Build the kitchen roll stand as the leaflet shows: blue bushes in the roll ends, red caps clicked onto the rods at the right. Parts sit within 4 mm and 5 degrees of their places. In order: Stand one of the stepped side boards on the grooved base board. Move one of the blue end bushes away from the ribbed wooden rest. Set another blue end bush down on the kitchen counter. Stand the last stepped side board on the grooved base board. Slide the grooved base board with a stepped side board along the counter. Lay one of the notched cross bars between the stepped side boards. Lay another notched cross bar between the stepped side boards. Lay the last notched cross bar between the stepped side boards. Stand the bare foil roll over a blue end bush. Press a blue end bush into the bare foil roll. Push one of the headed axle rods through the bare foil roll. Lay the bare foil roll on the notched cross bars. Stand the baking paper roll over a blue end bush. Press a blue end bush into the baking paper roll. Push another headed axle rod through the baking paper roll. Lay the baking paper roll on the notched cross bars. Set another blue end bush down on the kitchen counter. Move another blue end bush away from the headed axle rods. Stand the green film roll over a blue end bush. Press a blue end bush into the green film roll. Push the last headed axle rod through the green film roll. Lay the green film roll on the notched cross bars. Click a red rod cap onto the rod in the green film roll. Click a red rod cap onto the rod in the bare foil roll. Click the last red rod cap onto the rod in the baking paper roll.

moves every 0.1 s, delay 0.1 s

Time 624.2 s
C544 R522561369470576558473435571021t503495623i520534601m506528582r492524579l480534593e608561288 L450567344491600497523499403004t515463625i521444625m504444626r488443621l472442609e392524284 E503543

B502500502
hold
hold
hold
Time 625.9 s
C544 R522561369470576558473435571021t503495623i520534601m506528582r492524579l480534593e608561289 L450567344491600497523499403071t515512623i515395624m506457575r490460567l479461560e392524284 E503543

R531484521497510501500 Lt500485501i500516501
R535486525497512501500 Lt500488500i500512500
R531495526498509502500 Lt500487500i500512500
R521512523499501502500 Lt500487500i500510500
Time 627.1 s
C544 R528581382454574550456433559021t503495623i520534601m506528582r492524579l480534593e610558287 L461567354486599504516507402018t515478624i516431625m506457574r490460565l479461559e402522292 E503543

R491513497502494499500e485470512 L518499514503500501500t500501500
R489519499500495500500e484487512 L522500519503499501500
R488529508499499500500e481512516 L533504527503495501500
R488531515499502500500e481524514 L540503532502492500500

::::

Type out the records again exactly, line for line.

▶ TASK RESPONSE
Build the kitchen roll stand as the leaflet shows: blue bushes in the roll ends, red caps clicked onto the rods at the right. Parts sit within 4 mm and 5 degrees of their places. In order: Stand one of the stepped side boards on the grooved base board. Move one of the blue end bushes away from the ribbed wooden rest. Set another blue end bush down on the kitchen counter. Stand the last stepped side board on the grooved base board. Slide the grooved base board with a stepped side board along the counter. Lay one of the notched cross bars between the stepped side boards. Lay another notched cross bar between the stepped side boards. Lay the last notched cross bar between the stepped side boards. Stand the bare foil roll over a blue end bush. Press a blue end bush into the bare foil roll. Push one of the headed axle rods through the bare foil roll. Lay the bare foil roll on the notched cross bars. Stand the baking paper roll over a blue end bush. Press a blue end bush into the baking paper roll. Push another headed axle rod through the baking paper roll. Lay the baking paper roll on the notched cross bars. Set another blue end bush down on the kitchen counter. Move another blue end bush away from the headed axle rods. Stand the green film roll over a blue end bush. Press a blue end bush into the green film roll. Push the last headed axle rod through the green film roll. Lay the green film roll on the notched cross bars. Click a red rod cap onto the rod in the green film roll. Click a red rod cap onto the rod in the bare foil roll. Click the last red rod cap onto the rod in the baking paper roll.

moves every 0.1 s, delay 0.1 s

Time 624.2 s
C544 R522561369470576558473435571021t503495623i520534601m506528582r492524579l480534593e608561288 L450567344491600497523499403004t515463625i521444625m504444626r488443621l472442609e392524284 E503543

B502500502
hold
hold
hold
Time 625.9 s
C544 R522561369470576558473435571021t503495623i520534601m506528582r492524579l480534593e608561289 L450567344491600497523499403071t515512623i515395624m506457575r490460567l479461560e392524284 E503543

R531484521497510501500 Lt500485501i500516501
R535486525497512501500 Lt500488500i500512500
R531495526498509502500 Lt500487500i500512500
R521512523499501502500 Lt500487500i500510500
Time 627.1 s
C544 R528581382454574550456433559021t503495623i520534601m506528582r492524579l480534593e610558287 L461567354486599504516507402018t515478624i516431625m506457574r490460565l479461559e402522292 E503543

R491513497502494499500e485470512 L518499514503500501500t500501500
R489519499500495500500e484487512 L522500519503499501500
R488529508499499500500e481512516 L533504527503495501500
R488531515499502500500e481524514 L540503532502492500500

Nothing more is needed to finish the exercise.